- Qarnaveh-ye Sofla Location within Iran
- Coordinates: 37°41′49″N 55°50′17″E﻿ / ﻿37.69694°N 55.83806°E
- Country: Iran
- Province: Golestan
- County: Maraveh Tappeh
- District: Golidagh
- Rural District: Shalami

Population (2016)
- • Total: 508
- Time zone: UTC+3:30 (IRST)

= Qarnaveh-ye Sofla =

Village in Golestan province, Iran

Qarnaveh-ye Sofla (قرناوه سفلي) (Note: Also romanized as Qarnāveh-ye Soflá; also known as Qarnāveh-ye Pā’īn) is a village in Shalami Rural District of Golidagh District in Maraveh Tappeh County, Golestan province, Iran.

==Demographics==
===Population===
At the time of the 2006 National Census, the village's population was 603 in 113 households, when it was in Golidagh Rural District of the former Maraveh Tappeh District in Kalaleh County.
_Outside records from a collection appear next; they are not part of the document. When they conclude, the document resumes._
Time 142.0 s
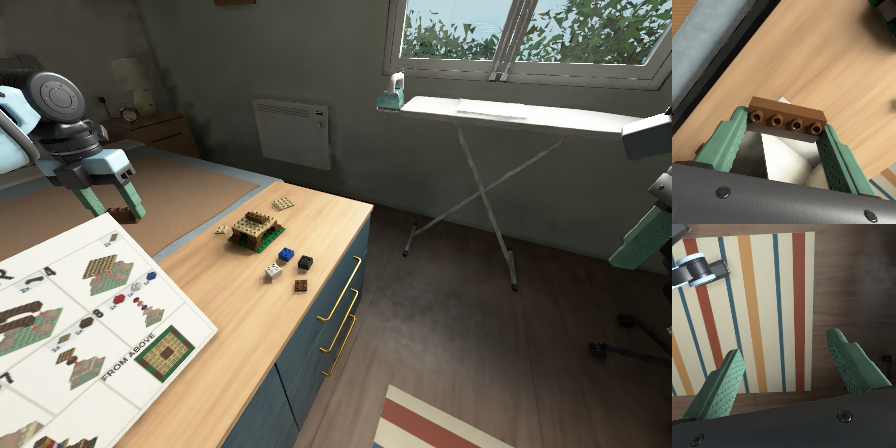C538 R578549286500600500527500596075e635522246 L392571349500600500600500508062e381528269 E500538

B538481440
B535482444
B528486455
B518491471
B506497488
The following census in 2011 counted 547 people in 134 households, by which time the district had been separated from the county in the establishment of Maraveh Tappeh County. The rural district was transferred to the new Golidagh District, and Qarnaveh-ye Sofla was transferred to Shalami Rural District created in the same district. The 2016 census measured the population of the village as 508 people in 141 households.